"Wild Grass" Movie Review (2010)

7/06/2010 Posted by Admin

"Wild Grass"

Movie Review

By our guest blogger, Aidan Thomas

Alain Resnais’ new film, “Wild Grass,” is a masterpiece that resists all attempts at classification. I consider myself a film fanatic and this is a film fanatic’s film. It is simultaneously experimental, melodramatic, sentimental, laugh-out-loud funny and thrilling. The film’s premise is clichéd and banal, which makes what Resnais has achieved that much more powerful. Resnais’ achievement relies heavily on his own recognition and eventual subversion of the various traits that have made movies so predictable.

In many ways “Wild Grass” is the ultimate cinematic deconstruction.

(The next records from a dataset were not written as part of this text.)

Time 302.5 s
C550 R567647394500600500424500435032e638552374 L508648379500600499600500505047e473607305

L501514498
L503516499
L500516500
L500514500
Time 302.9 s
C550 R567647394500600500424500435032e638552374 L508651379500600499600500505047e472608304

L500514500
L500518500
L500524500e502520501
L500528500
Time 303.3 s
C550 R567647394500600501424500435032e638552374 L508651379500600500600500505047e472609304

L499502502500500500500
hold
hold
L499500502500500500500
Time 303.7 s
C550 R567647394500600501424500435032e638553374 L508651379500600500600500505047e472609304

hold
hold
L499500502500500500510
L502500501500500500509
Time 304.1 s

“Wild Grass,” like countless recent films, is the story of what can happen when a random occurrence causes lives to intersect. Marguerite Muir, a 50ish dentist, has her wallet and bag stolen. Georges Palet, the film’s protagonist and sometimes narrator, finds it.

You can see it now. In the hands of a bad director, this premise becomes "You’ve Got Mail." However, Resnais uses this premise to explore the ways in which film conventions shape the stories we choose to tell in our lives.

Georges wants this chance occurrence to be so much more than it is. He uses this opportunity to engage in a conversation with himself. The film is structured as such. It’s a battle between the Georges we see onscreen and the Georges that narrates the film.

One appears to be a fairly normal, if bored, 50-year-old man in France. Narrator Georges wants everything he’s seen on film to happen to him in real life. He wants this chance occurrence to lead to a torrid love affair. When that becomes untenable, Georges goes the other root--he chooses to become a violent stalker and slashes Marguerite’s tires. In what is probably the best scene in the film, Georges is questioned by police about his actions. He chooses to play the role of psychotic villain and exacerbates the situation with hilarious consequences. Georges’ is not sure who to be because he is not sure what he wants this story to be. Will it be a romance? A thriller? A horror movie? A noir?

If it wasn’t already clear, this film cements Resnais' place as one of today's most dynamic directors. Resnais’ cinematic choices and structure constantly reflect Georges own approach to his story. The music, shots, colors and tones perfectly evolve as Georges’ interest in Marguerite ebbs and flows.

All of which leads to an unpredictable and layered film that warrants multiple viewings.